「お袋は確かに今でも国内外問わず各国のセレブや要人の女性たちを相手に科負いを続けてはいるが今の時代、それこそ無用の長物だろ?女性用トイレには音消しの機械まで備え付けられてる世の中だ。最早、科負いの存在意義など彼女たちのステータスの誇示でしかないよ。」
新の言う通り科を負わせる目的以外で科負いを常に帯同させる事が良家としてのステータスでもあった歴史がある。
「…現存する科負いも私を残すのみとなりました。」
瀧は真を見つめ意を決してゆっくりと口を開き出す。科負いの歴史やこれまでの活動内容、瀧が科負いになった経緯まで、それこそは真が彼女から感じ取っていたミステリアスな部分の正体であった。

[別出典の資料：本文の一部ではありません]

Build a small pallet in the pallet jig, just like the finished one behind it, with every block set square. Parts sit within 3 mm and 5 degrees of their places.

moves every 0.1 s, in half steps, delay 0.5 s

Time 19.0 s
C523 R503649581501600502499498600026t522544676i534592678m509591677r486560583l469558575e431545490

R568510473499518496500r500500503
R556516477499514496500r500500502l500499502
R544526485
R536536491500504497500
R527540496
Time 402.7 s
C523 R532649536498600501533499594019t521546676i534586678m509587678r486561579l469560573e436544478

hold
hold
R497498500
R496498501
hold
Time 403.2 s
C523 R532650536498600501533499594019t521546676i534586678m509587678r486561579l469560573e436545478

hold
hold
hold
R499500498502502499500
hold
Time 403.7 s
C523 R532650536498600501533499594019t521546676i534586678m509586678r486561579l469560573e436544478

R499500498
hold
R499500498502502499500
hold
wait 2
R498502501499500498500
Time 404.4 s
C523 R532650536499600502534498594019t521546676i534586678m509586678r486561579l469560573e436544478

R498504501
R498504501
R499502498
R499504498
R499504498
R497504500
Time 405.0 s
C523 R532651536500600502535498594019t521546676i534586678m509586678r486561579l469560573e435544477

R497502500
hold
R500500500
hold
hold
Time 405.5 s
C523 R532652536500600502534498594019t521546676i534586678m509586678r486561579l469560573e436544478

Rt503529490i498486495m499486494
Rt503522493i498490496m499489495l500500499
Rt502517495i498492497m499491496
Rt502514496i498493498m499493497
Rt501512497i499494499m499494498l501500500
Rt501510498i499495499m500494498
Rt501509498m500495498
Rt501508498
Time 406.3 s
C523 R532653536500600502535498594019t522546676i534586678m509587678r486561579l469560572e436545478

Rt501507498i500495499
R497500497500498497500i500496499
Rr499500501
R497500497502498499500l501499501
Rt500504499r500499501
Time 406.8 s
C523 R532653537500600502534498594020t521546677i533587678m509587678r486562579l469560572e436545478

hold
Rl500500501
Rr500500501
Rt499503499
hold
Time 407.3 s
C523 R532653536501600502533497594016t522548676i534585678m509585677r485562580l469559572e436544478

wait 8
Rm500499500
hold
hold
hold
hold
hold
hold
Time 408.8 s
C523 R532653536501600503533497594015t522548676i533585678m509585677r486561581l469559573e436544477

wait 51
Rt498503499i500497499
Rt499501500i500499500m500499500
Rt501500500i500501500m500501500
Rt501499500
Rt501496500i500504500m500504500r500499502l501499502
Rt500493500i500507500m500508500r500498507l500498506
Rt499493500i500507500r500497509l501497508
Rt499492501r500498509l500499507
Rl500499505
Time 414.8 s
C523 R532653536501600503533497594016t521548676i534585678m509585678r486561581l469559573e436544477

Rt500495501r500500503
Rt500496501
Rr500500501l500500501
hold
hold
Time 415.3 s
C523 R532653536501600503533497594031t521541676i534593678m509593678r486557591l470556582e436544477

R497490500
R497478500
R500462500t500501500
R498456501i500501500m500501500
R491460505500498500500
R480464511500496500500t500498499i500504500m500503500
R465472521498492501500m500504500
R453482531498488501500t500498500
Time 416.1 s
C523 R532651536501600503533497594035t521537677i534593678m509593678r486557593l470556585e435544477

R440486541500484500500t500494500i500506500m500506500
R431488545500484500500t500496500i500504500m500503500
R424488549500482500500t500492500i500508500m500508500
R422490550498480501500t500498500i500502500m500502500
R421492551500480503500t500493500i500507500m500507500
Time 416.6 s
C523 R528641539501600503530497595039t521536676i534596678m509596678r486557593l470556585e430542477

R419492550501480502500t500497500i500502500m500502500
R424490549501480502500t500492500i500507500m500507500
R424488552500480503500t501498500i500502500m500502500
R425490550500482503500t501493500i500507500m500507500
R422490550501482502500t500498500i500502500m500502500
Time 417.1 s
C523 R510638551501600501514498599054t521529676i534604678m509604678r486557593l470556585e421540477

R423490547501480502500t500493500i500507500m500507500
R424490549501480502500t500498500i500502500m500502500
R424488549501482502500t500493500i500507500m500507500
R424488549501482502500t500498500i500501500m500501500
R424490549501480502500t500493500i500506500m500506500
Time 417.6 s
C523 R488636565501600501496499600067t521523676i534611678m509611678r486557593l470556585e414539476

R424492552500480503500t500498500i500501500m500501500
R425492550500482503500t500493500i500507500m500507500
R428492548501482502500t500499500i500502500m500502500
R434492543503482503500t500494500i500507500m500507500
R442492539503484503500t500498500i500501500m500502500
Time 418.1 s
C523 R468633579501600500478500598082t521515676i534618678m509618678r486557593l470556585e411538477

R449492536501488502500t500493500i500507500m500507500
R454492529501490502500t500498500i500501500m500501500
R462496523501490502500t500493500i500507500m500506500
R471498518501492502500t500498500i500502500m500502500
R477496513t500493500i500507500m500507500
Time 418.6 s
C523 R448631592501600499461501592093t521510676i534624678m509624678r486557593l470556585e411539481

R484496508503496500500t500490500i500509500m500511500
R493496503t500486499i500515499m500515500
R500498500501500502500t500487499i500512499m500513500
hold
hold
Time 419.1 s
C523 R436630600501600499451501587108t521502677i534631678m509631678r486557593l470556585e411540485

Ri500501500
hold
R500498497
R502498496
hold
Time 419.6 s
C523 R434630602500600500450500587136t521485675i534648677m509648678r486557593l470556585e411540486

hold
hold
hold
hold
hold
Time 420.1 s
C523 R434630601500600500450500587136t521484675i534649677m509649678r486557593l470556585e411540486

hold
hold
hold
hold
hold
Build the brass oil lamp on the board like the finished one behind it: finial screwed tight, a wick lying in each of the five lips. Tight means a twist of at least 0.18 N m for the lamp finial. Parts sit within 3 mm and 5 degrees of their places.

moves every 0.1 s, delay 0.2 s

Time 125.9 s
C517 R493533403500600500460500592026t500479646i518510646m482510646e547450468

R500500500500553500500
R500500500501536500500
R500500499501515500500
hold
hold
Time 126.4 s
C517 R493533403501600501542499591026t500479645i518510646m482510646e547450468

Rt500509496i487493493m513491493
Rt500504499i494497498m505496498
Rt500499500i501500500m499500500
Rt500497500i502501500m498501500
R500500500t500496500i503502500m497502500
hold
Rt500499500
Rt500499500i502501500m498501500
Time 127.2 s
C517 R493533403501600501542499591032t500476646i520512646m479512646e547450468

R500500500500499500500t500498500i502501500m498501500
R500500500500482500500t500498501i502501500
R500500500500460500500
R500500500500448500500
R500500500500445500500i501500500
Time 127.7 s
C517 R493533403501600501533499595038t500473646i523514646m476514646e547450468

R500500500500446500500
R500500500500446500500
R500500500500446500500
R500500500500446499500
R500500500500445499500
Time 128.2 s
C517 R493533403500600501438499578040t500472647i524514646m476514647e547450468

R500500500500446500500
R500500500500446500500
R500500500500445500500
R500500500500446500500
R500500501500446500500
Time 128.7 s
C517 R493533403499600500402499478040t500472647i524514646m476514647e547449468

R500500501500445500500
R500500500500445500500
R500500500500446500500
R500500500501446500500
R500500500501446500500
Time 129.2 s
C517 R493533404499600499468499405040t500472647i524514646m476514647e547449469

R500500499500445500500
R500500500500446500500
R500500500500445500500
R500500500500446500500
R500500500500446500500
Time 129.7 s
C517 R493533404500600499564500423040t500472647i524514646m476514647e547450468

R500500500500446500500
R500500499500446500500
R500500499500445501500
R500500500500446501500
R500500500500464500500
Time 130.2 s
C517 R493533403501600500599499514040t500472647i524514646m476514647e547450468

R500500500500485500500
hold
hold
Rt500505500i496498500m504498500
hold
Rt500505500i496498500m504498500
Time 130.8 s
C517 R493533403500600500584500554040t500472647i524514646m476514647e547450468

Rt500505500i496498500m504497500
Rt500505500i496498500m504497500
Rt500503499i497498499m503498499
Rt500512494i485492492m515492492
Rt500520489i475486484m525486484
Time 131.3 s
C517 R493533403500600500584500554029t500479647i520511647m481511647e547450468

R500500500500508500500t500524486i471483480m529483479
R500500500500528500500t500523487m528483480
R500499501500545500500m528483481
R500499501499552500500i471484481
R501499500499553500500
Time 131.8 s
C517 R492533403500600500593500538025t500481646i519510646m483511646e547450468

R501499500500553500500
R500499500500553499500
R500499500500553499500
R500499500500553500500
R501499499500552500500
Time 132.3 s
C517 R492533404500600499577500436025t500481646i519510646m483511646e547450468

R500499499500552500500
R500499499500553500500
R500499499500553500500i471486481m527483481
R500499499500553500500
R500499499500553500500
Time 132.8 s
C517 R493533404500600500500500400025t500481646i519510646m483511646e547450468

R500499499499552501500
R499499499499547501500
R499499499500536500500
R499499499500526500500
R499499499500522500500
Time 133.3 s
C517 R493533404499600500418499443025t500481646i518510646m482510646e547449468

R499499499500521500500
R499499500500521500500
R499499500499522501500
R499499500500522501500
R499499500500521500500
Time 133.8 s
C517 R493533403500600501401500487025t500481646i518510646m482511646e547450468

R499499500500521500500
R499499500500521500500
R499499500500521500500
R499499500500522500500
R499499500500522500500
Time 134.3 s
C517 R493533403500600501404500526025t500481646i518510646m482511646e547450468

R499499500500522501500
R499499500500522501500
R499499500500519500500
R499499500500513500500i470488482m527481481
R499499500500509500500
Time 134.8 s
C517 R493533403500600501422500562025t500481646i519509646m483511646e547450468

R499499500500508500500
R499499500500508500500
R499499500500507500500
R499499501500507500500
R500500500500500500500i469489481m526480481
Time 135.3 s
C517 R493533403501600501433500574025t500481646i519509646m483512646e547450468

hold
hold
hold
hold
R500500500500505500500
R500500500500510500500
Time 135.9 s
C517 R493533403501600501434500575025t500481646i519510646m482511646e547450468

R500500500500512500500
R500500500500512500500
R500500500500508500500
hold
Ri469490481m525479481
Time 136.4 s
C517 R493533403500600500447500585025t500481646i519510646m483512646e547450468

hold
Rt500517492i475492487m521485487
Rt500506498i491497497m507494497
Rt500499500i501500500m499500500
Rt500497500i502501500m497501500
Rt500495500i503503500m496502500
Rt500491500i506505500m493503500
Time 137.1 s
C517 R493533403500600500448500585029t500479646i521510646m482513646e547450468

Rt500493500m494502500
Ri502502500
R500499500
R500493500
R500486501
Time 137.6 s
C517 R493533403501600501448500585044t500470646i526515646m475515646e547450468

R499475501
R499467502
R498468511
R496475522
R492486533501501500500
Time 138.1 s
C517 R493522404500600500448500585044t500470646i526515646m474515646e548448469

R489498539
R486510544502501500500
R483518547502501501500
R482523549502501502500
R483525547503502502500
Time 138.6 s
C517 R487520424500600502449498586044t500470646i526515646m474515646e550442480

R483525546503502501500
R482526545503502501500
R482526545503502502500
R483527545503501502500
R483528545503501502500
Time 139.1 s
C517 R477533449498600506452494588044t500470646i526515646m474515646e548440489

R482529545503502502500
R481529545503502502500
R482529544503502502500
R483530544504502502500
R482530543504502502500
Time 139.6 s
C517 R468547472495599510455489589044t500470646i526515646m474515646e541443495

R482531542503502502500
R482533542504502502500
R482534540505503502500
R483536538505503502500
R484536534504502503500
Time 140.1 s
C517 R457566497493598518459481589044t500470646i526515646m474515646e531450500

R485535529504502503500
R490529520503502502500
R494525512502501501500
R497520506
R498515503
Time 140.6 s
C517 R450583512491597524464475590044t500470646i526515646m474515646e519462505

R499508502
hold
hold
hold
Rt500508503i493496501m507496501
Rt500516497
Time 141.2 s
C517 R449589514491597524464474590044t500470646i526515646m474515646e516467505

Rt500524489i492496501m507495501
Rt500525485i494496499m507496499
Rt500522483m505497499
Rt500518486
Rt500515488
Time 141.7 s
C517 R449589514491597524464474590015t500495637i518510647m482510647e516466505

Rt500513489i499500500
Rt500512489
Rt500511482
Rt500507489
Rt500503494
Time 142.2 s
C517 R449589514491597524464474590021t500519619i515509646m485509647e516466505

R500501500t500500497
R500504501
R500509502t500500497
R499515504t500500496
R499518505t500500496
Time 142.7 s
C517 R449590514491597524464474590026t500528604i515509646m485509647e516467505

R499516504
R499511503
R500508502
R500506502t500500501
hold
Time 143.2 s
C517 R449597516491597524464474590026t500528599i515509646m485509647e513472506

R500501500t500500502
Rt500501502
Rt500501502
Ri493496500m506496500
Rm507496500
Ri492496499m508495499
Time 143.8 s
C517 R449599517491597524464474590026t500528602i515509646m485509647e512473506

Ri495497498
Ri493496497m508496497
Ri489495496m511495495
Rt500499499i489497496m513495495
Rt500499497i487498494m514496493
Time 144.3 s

「残念なことに私と主人の間に女児は授かりませんでした。江戸の頃より代々受け継がれてきた科負い比丘尼を絶やす事はご先祖様に申し訳が立たず適いません。養子をとも考えた事もありましたが、真さん…貴女が生まれたあの日、私は貴女に言い知れぬ将来性を見たのです。そしてすくすくと成長していく貴女を見るにつれ確信しました。貴女には素質がある。」
「そ、そんなの持ってないよ私…。」
「貴女は他を慮る心根の優しさと自己犠牲も厭わない素晴らしい性格をお持ちです。そして何より科負いにとって天賦の才とも呼べる資質を兼ね揃えている。」
「資質?」
「貴女はお世辞にも決して端正な顔立ちではなく、ともすれば例え科を犯しても何ら不思議はない、疑問を持たれない、納得が行く!そんな産まれ以っての特別な見目姿を持っている。」
「それって私が見た目で損してるってこと?そんな…酷い…よ。」
「お義母さま、それは余りにも…。」
「これは幾ら望んでも、努力しても誰しもが手に入るものではありません。真さん、貴女は産まれ以っての科負いの才を持っているのです!」
「あっはははは。良かったな真。婆ちゃんが他人をここまで褒めるなんて滅多にないぞ。」
「…。」
その後、新が恵にこっ酷く怒られていたのは覚えているが好物のトンカツの味すら思い出せないほど落ち込んだ真であったが、しっかりと御代わりはしていた。